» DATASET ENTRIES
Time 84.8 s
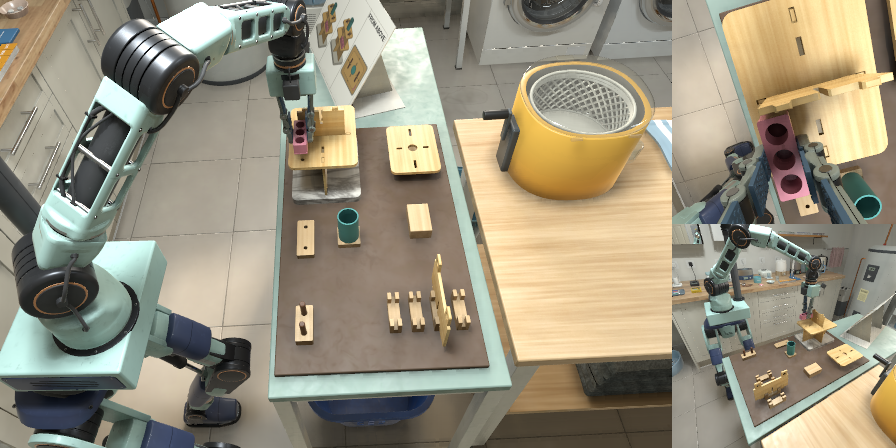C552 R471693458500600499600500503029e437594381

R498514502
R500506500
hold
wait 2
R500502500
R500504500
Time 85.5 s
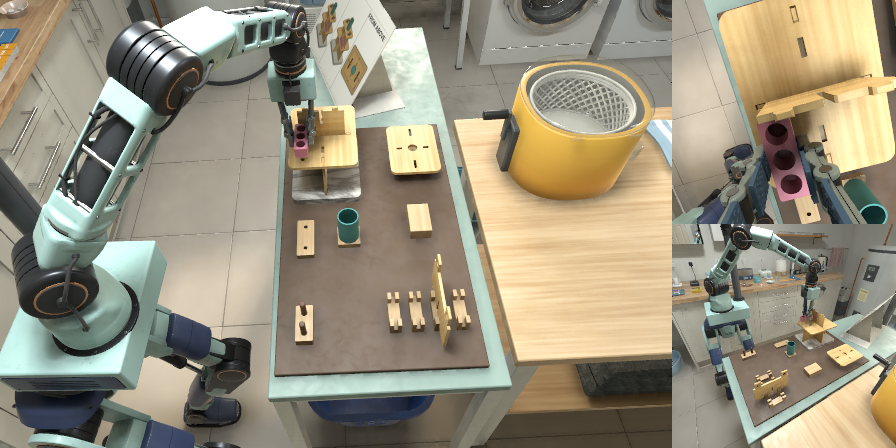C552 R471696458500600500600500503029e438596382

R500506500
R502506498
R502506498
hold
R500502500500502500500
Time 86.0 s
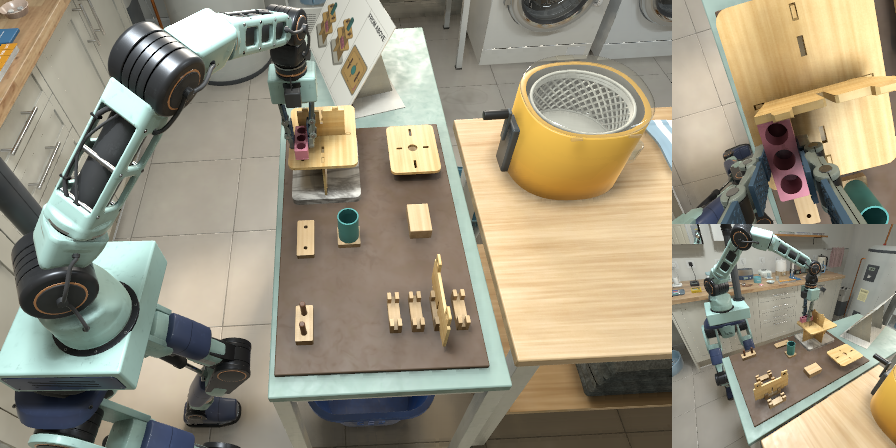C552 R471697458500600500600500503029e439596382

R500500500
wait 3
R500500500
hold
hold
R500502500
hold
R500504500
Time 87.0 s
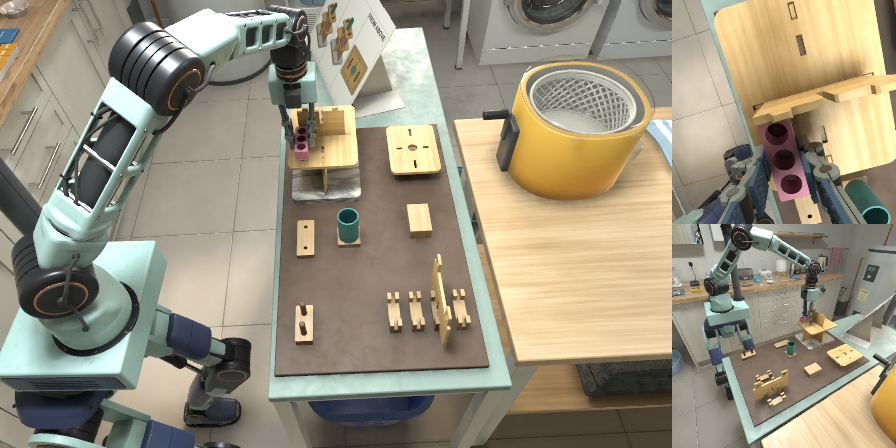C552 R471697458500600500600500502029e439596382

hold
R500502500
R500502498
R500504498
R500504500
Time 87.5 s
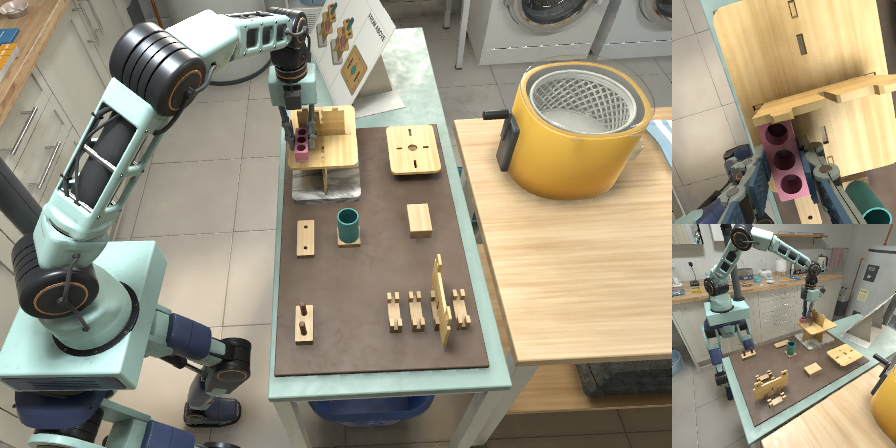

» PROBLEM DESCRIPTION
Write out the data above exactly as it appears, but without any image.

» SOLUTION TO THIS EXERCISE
Time 84.8 s
C552 R471693458500600499600500503029e437594381

R498514502
R500506500
hold
wait 2
R500502500
R500504500
Time 85.5 s
C552 R471696458500600500600500503029e438596382

R500506500
R502506498
R502506498
hold
R500502500500502500500
Time 86.0 s
C552 R471697458500600500600500503029e439596382

R500500500
wait 3
R500500500
hold
hold
R500502500
hold
R500504500
Time 87.0 s
C552 R471697458500600500600500502029e439596382

hold
R500502500
R500502498
R500504498
R500504500
Time 87.5 s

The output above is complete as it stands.